Theoretical study of electronic structure and optical properties of semiconductor nanostructures

Abstract: In this thesis, the electronic structure and optical properties of semiconductor nanostructures are studied theoretically. Three types of nanostructures have been studied, silicon nanocrystals, free-standing III-V nanowires and free-standing GaAs/AlGaAs nanowire superlattices. The calculations have been carried out using an atomistic, empirical tight-binding approach. Silicon nanocrystals have attracted a great deal of attention after it was shown that they can emit visible light. In this thesis the highest occupied states and lowest unoccupied states of silicon nanocrystals are studied. The confinement energies of the states are calculated and the symmetries of the states are analyzed. To better understand the localization properties of the states, their wave functions are calculated and discussed.
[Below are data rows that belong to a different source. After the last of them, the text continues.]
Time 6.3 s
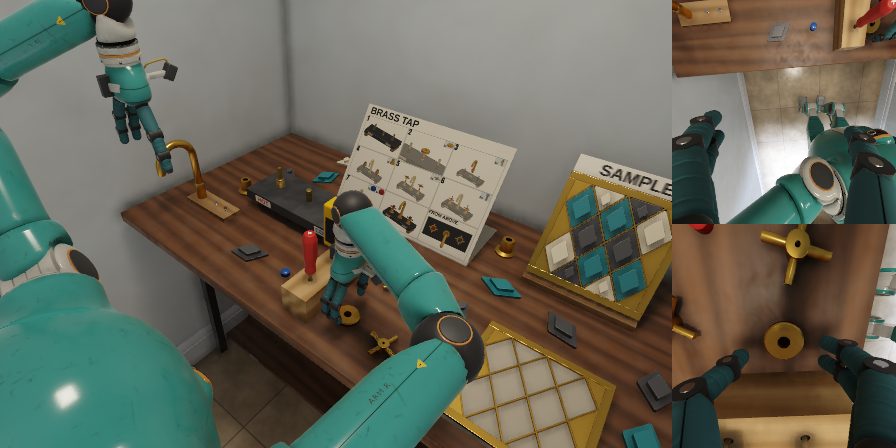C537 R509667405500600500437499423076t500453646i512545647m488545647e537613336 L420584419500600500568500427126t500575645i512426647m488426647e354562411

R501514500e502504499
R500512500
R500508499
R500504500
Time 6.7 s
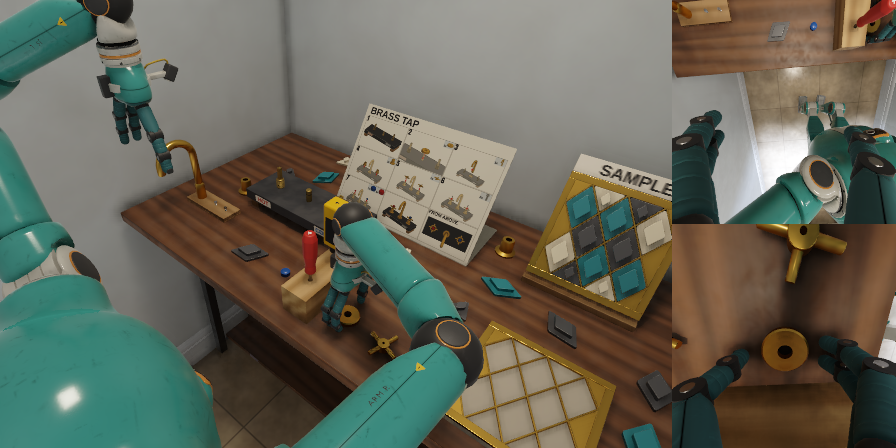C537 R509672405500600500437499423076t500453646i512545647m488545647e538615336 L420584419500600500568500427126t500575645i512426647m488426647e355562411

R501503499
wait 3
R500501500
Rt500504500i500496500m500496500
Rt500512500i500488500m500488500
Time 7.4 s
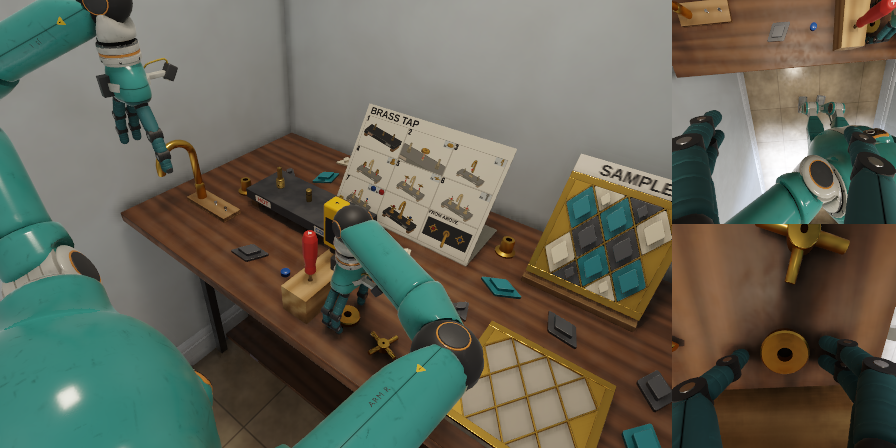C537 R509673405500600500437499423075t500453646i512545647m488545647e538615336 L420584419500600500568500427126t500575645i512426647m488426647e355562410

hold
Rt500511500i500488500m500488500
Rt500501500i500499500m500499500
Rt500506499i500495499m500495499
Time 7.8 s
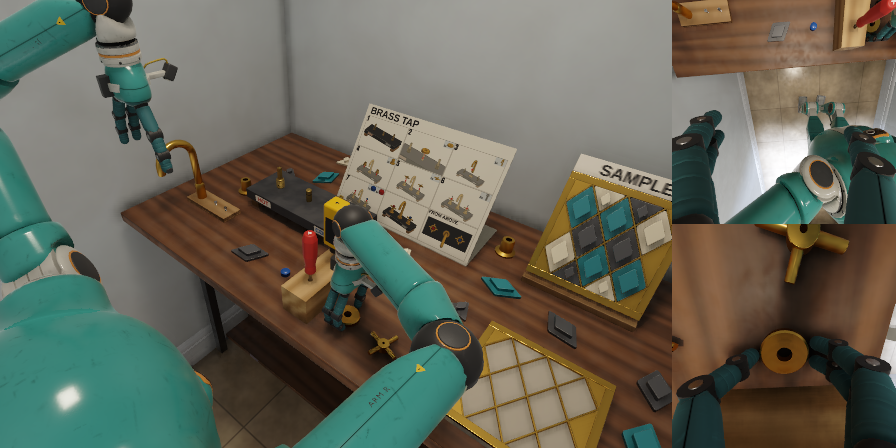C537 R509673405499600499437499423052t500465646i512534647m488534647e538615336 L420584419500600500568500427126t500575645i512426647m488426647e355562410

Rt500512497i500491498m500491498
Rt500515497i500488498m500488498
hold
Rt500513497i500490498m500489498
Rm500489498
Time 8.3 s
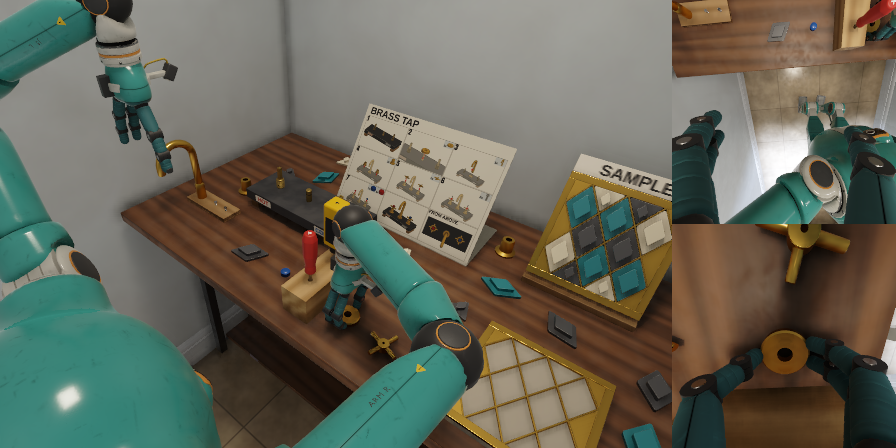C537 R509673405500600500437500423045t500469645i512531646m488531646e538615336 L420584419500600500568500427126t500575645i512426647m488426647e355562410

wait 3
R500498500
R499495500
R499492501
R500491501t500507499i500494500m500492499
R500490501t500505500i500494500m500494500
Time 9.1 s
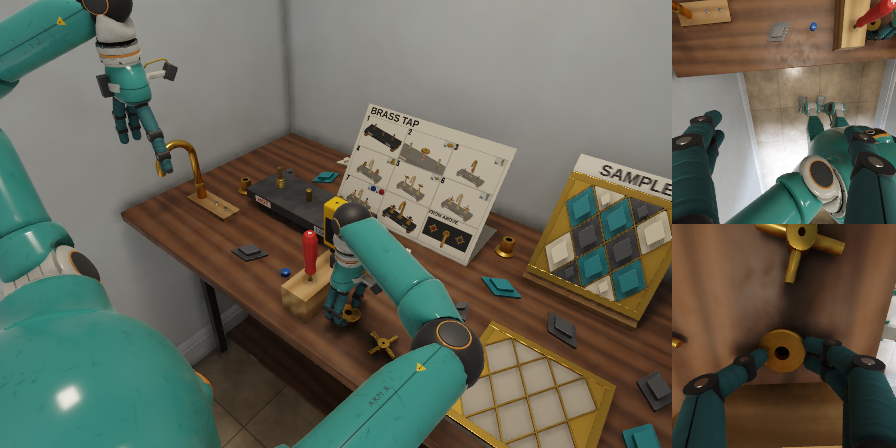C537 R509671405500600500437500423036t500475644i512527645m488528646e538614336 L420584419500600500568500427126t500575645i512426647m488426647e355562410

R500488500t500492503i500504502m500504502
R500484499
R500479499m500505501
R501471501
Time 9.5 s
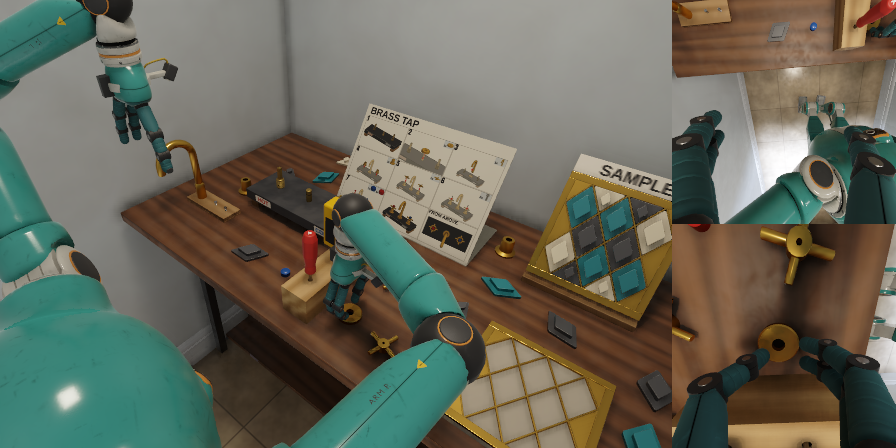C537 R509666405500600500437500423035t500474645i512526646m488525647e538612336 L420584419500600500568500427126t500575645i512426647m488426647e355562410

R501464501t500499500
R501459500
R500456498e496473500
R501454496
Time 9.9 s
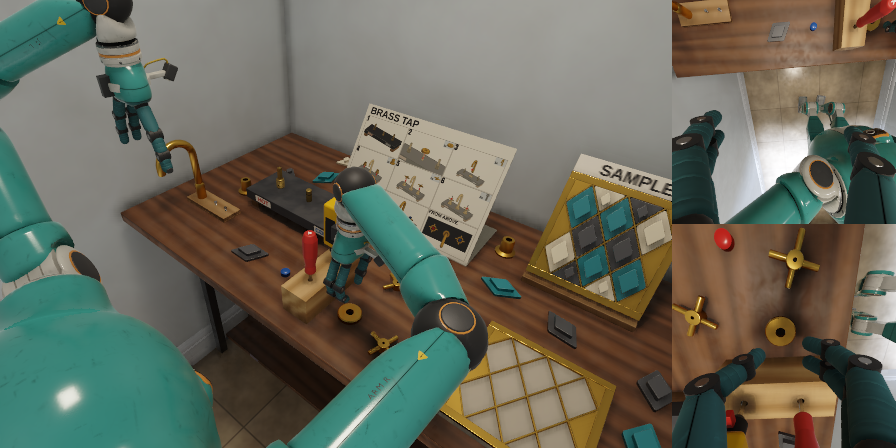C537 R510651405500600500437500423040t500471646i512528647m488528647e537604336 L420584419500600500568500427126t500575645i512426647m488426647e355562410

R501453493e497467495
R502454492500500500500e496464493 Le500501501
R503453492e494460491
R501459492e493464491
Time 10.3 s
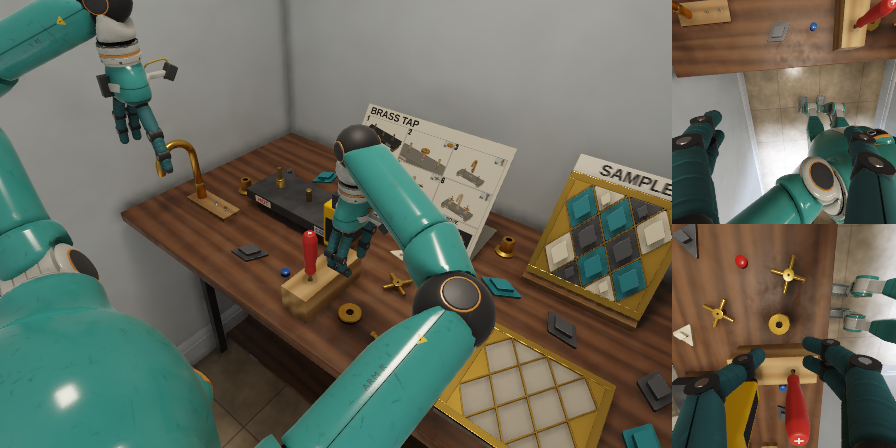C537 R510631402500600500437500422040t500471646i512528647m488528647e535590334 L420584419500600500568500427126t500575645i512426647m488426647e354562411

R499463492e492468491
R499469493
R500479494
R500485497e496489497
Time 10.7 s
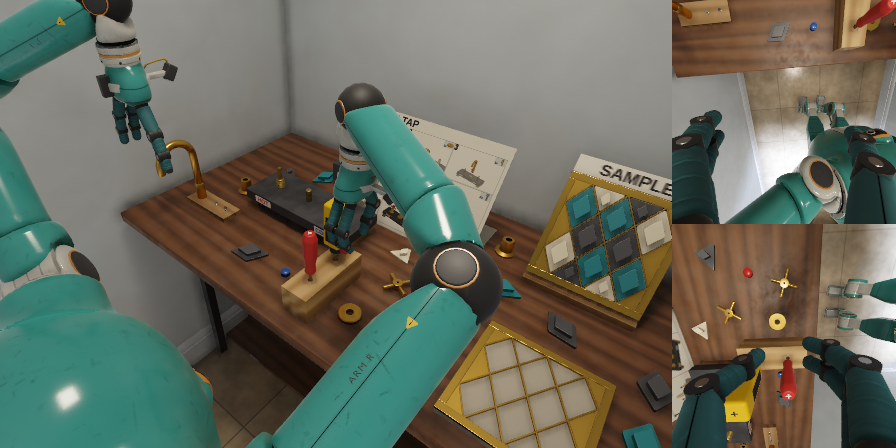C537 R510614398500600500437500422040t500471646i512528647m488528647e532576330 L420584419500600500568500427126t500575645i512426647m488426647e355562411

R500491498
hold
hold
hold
The major part of the work, contained within this thesis, regards calculations of the electronic structure and optical properties of free-standing nanowires. In all the cases studied the conduction bands of the nanowires show good parabolic dispersions. Also, the degeneracy of the light- and heavy-hole bands of the bulk material, is broken. The band structure for GaAs, InAs and InP nanowires, oriented along the [100] crystallographic direction, with square and rectangular cross-sections is studied. The effect of the cross-section aspect ratio is studied with regard to band structure and wave functions. For nanowires with a square cross-section the valence bands are found to show strongly non-parabolic dispersions. However, when the cross-section aspect ratio is increased, the dispersion of the bands become less non-parabolic. For large aspect ratios the topmost valence bands show good parabolic dispersion around the Brillouin zone center. In addition the optical properties of an InP [111]-oriented nanowire are studied, and the nanowire is found to have a strong optical polarization anisotropy. The band edge transition is found to be polarized parallel to the nanowire orientation. Lately, the model has been extended to handle the electronic structure of hetero-structured nanowires. In this thesis the band structure of [100]-oriented free-standing GaAs/AlGaAs nanowire superlattices is studied. The evolution of the band structure and the opening of band gaps in the valence and conduction bands are studied as a function of AlGaAs barrier thickness and nanowire lateral size.